At best I had a 40% accuracy, but I didn’t have time to check in which condition the NN was predicting the proper cell (if it has 5 free cells to play in, a random bot would have a 20% chance of making the proper move and then a 40% accuracy isn’t that good). But by selecting the top 4 probabilities (for 9 potential moves) I had about 80/85% chance of studying the actual best move, which is good for reducing the branching factor of the MCTS. Unfortunately I couldn’t implement it and test it before the lock down.

3. More stuff added to the bot

Openings’ book

Because consuming the time bank at the start of a game is a waste of time I ran tons of games (with Monte Carlo) to determine the win ratio of each opening move.

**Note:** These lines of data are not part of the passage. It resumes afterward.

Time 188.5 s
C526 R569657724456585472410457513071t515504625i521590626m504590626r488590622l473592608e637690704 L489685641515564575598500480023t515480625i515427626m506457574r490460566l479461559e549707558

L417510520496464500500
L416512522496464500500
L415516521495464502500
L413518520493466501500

• If id = 1 then according to my simulations playing in the middle (x = 4, y = 4) is the best move, about 52 % chance of winning.
• If id = 2, the best response to any opening move came as a moves’ matrix. If the opening is (3, 1) then the best response is … and so on.

End game

I launched series of matchs between a bot that uses the NN to reduce the MCTS branching factor versus a bot that doesn’t prune the MCTS. Turns out the bot with the NN wasn’t that good… Especially at the end of the game, it wouldn’t consider moves that actually lead to a victory.
So when a few microboards are won the bot stops using the NN and considers all possible moves (classic MCTS).

Conclusion

First time I’m using neural network for an AI, it was fun ! As always building a proper dataset is the main issue, the simplicity of the game made this possible.
Next step would have been an optimized field class to enable deeper tree search.